Film_Review_-_Motherless_Brooklyn_89297

Edward Norton in a scene from “Motherless Brooklyn.” Glen Wilson/Warner Bros. Pictures via AP

They call him Freakshow.

The real name of the hero of Edward Norton’s “Motherless Brooklyn” is Lionel Essrog, a name that has to be an anagram for something (good luck!). Everyone calls him Freakshow, though, because of the Tourette’s syndrome tic that finds him reacting to the things other people say by reeling off lists of similar-sounding words.

An acquaintance who is a Miles Davis-like trumpeter (played by Michael Kenneth Williams) compares Lionel’s riffing to jazz, where it feels like the music takes control of the improviser rather than the other way around. And, like a jazz musician, Lionel has found ways to harness his skill, which, coupled with his photographic memory, comes in handy when he’s solving cases at a small-time detective agency.

Norton, who wrote, directed and stars as Lionel, has been planning to make a movie of “Motherless Brooklyn” almost since part-time Maine resident Jonathan Lethem’s novel came out in 1999. The intervening years may explain why the character’s age seems to vary from scene to scene and why the plot of the movie isn’t that much like the inventive book, a detective novel where the biggest mystery is how the detective’s brain works.

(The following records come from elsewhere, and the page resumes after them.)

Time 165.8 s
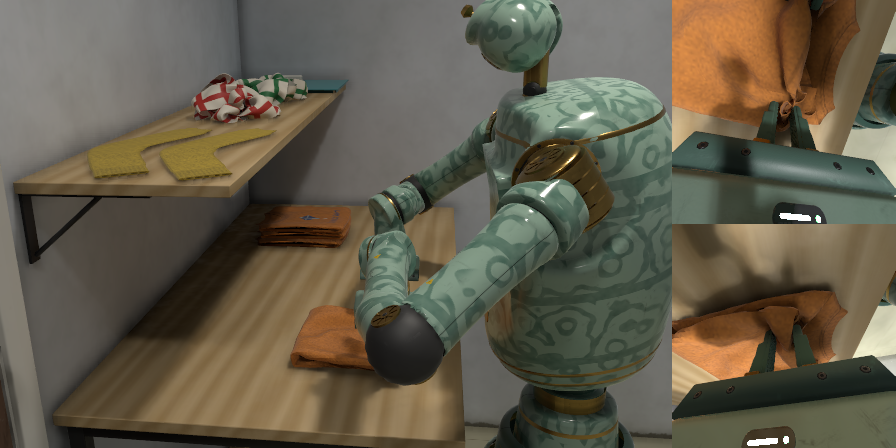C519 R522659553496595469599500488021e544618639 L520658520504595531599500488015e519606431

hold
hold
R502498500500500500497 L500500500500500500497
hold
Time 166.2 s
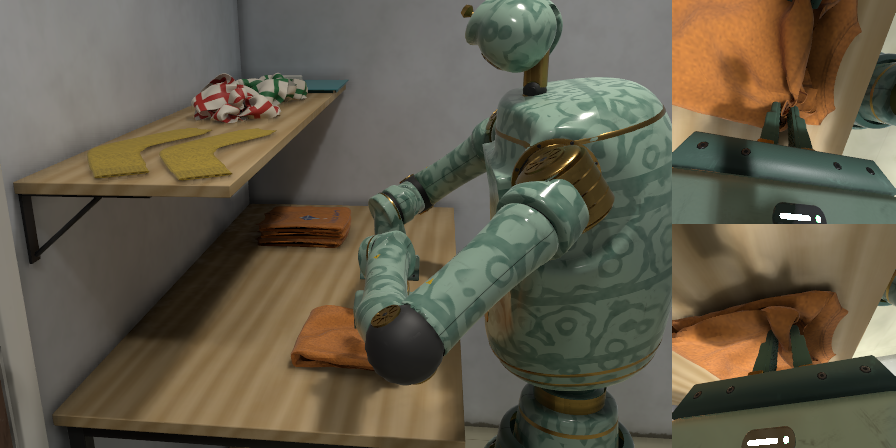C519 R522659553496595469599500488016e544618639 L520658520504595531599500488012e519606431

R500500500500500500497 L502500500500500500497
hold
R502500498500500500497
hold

Lionel is a youth in the book, but he appears to be in his 40s in the movie, which invents a mostly new mystery for him to solve: a story of urban corruption that, in its particulars, mood and solution bears more than a passing resemblance to the great “Chinatown,” except that its evil tycoon (Alec Baldwin) drips venom all over New York City in the 1950s instead of Los Angeles in the 1930s.

I wish the bones of “Chinatown” weren’t so evident. But if you’re going to nod to a classic thriller, “Chinatown” is a good one to pick, and “Motherless Brooklyn” has many other things going for it: The propulsive action scene that opens it. Dick Pope’s faded-photograph cinematography. Daniel Pemberton’s jazz score, which features Wynton Marsalis nimbly incorporating themes from Thelonious Monk and Charlie Parker. The atmospheric setting, which convincingly recalls an era when New York was being transformed by Big Money. A dynamite supporting cast, including Cherry Jones as a fiery city planner, Leslie Mann in a change of pace as a world-weary moll and Norton.

The writer/director/star’s subdued performance meshes perfectly with a screenplay that often recalls the worn-out patter of Raymond Chandler, as when Lionel says, “There is no use in lying to a woman who’s smarter than you.” (One great touch: The narration lets us into Lionel’s thoughts, where his tic doesn’t manifest itself.)

The main character is what makes “Motherless Brooklyn” special because the movie really is about inviting us into a stranger’s point of view. Lionel’s condition makes him riff on words because his brain is trying to make sense of the way strings of words sound. He cannot stop until it sounds right.

A similar impulse propels Lionel throughout the movie. He gets beaten up and betrayed but he continues charging ahead in the investigation of a friend’s murder because he cannot stop until he gets to the truth.